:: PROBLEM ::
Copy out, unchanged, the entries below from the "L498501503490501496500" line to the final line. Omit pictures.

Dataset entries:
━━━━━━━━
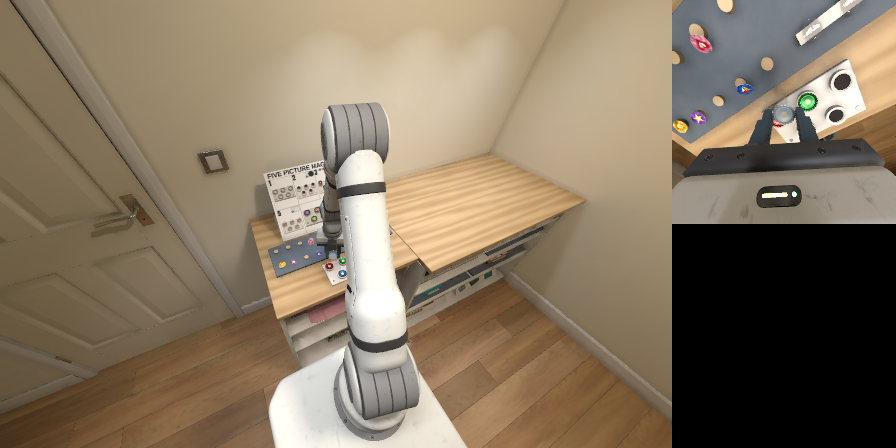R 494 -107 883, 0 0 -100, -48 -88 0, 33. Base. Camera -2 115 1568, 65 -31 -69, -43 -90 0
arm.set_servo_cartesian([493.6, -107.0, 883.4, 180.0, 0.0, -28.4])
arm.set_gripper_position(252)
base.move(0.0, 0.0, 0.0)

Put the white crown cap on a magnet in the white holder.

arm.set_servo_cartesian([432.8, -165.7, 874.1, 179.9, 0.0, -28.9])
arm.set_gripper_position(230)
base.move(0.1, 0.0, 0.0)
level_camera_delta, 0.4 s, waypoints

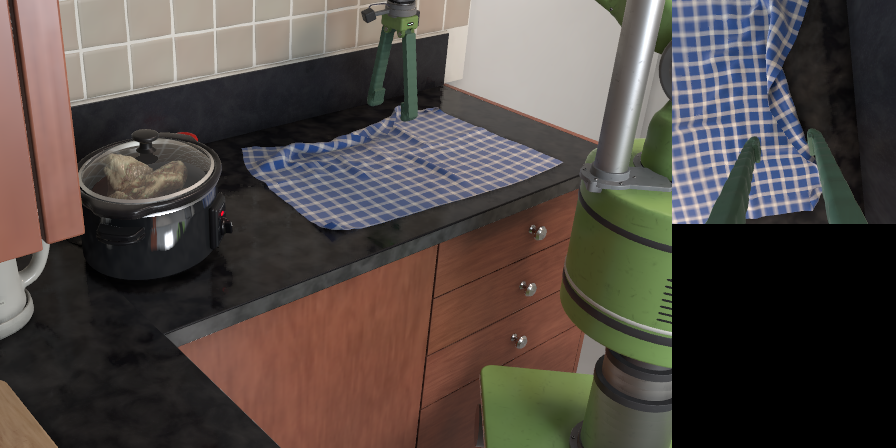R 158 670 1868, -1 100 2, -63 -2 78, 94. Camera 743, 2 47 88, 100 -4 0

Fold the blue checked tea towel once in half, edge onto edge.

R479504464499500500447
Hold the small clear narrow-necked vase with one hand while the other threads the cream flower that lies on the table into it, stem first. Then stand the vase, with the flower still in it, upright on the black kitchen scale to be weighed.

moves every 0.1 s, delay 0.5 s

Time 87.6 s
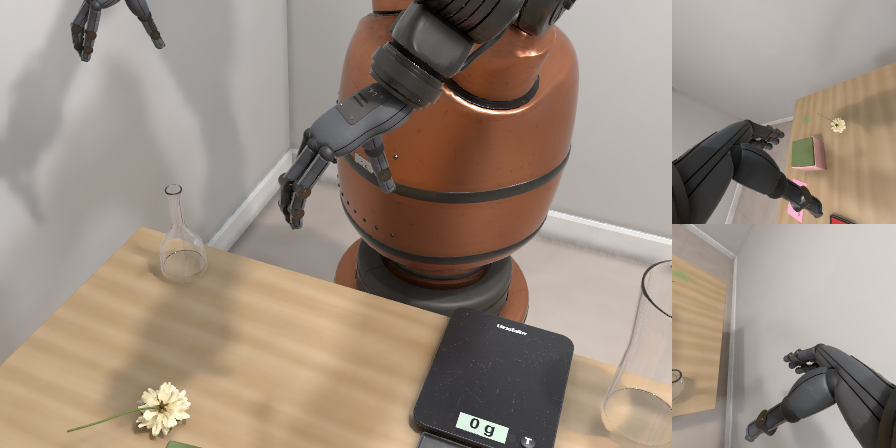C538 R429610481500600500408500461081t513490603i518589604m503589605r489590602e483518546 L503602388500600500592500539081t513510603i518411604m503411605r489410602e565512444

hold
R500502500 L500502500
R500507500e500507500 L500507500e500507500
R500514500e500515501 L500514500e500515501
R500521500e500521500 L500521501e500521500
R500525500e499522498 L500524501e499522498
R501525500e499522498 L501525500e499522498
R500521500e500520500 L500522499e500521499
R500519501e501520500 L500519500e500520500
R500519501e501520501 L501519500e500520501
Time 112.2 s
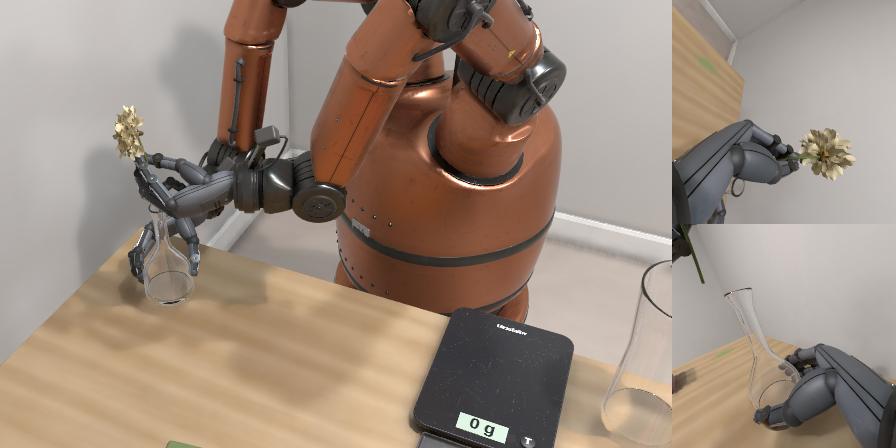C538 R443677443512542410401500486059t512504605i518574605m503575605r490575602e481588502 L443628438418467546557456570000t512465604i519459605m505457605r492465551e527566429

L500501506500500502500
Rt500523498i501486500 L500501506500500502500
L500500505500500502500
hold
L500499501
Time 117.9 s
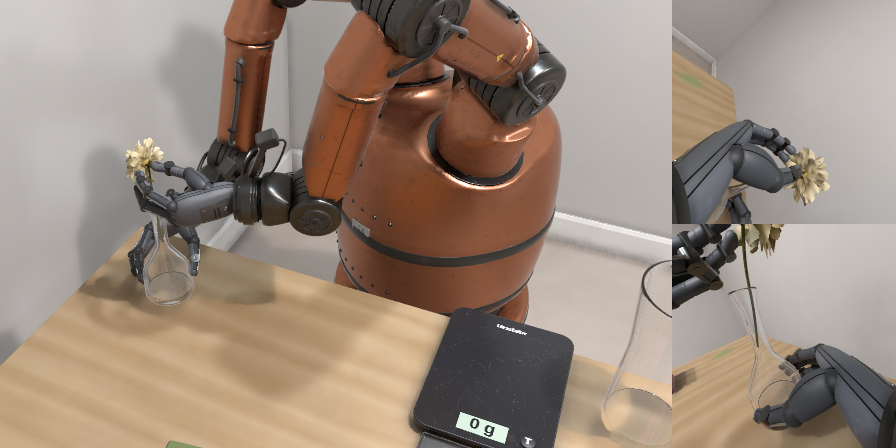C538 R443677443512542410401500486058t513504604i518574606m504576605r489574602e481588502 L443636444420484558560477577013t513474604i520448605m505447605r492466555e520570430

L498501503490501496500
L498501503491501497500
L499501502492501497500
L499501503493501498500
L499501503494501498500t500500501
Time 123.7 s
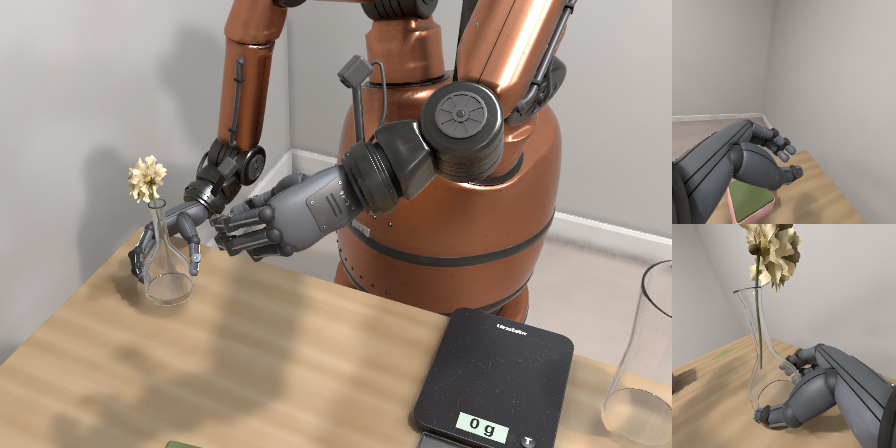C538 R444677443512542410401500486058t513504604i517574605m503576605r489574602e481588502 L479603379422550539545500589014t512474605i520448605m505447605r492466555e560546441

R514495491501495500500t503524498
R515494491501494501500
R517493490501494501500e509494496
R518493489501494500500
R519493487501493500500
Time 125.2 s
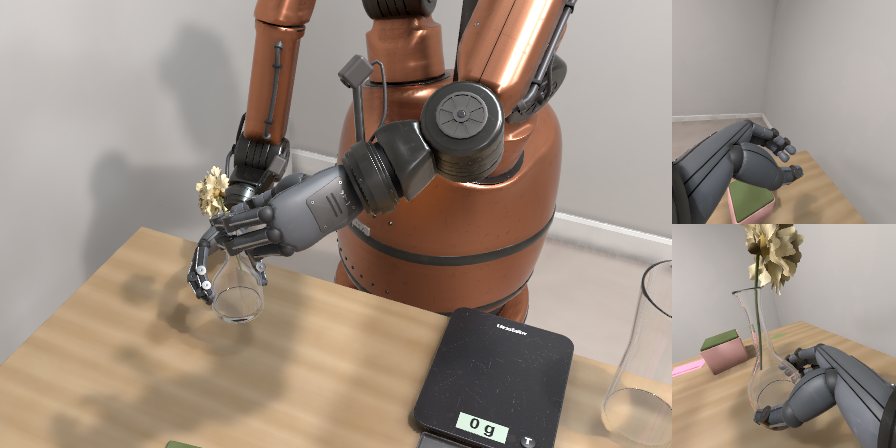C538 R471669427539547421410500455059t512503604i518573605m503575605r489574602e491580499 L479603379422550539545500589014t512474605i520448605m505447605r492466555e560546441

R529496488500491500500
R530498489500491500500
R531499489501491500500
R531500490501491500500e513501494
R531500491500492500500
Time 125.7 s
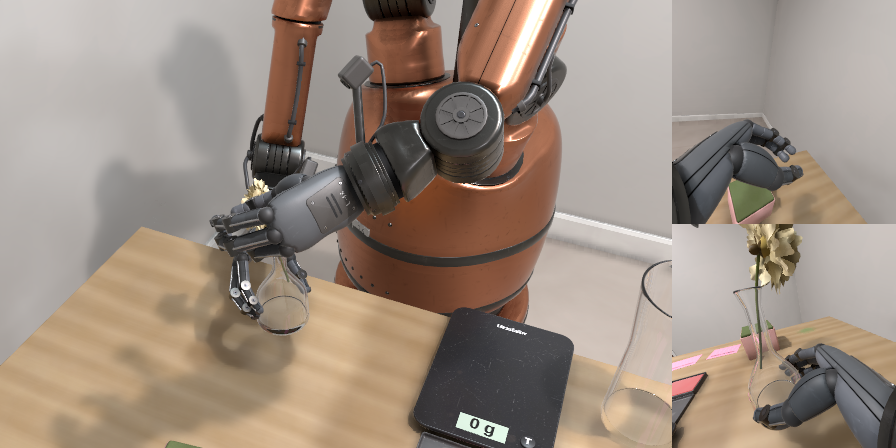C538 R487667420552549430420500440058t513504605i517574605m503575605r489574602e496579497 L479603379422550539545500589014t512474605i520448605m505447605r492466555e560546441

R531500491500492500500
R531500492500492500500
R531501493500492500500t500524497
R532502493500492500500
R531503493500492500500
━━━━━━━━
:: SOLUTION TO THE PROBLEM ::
L498501503490501496500
L498501503491501497500
L499501502492501497500
L499501503493501498500
L499501503494501498500t500500501
Time 123.7 s
C538 R444677443512542410401500486058t513504604i517574605m503576605r489574602e481588502 L479603379422550539545500589014t512474605i520448605m505447605r492466555e560546441

R514495491501495500500t503524498
R515494491501494501500
R517493490501494501500e509494496
R518493489501494500500
R519493487501493500500
Time 125.2 s
C538 R471669427539547421410500455059t512503604i518573605m503575605r489574602e491580499 L479603379422550539545500589014t512474605i520448605m505447605r492466555e560546441

R529496488500491500500
R530498489500491500500
R531499489501491500500
R531500490501491500500e513501494
R531500491500492500500
Time 125.7 s
C538 R487667420552549430420500440058t513504605i517574605m503575605r489574602e496579497 L479603379422550539545500589014t512474605i520448605m505447605r492466555e560546441

R531500491500492500500
R531500492500492500500
R531501493500492500500t500524497
R532502493500492500500
R531503493500492500500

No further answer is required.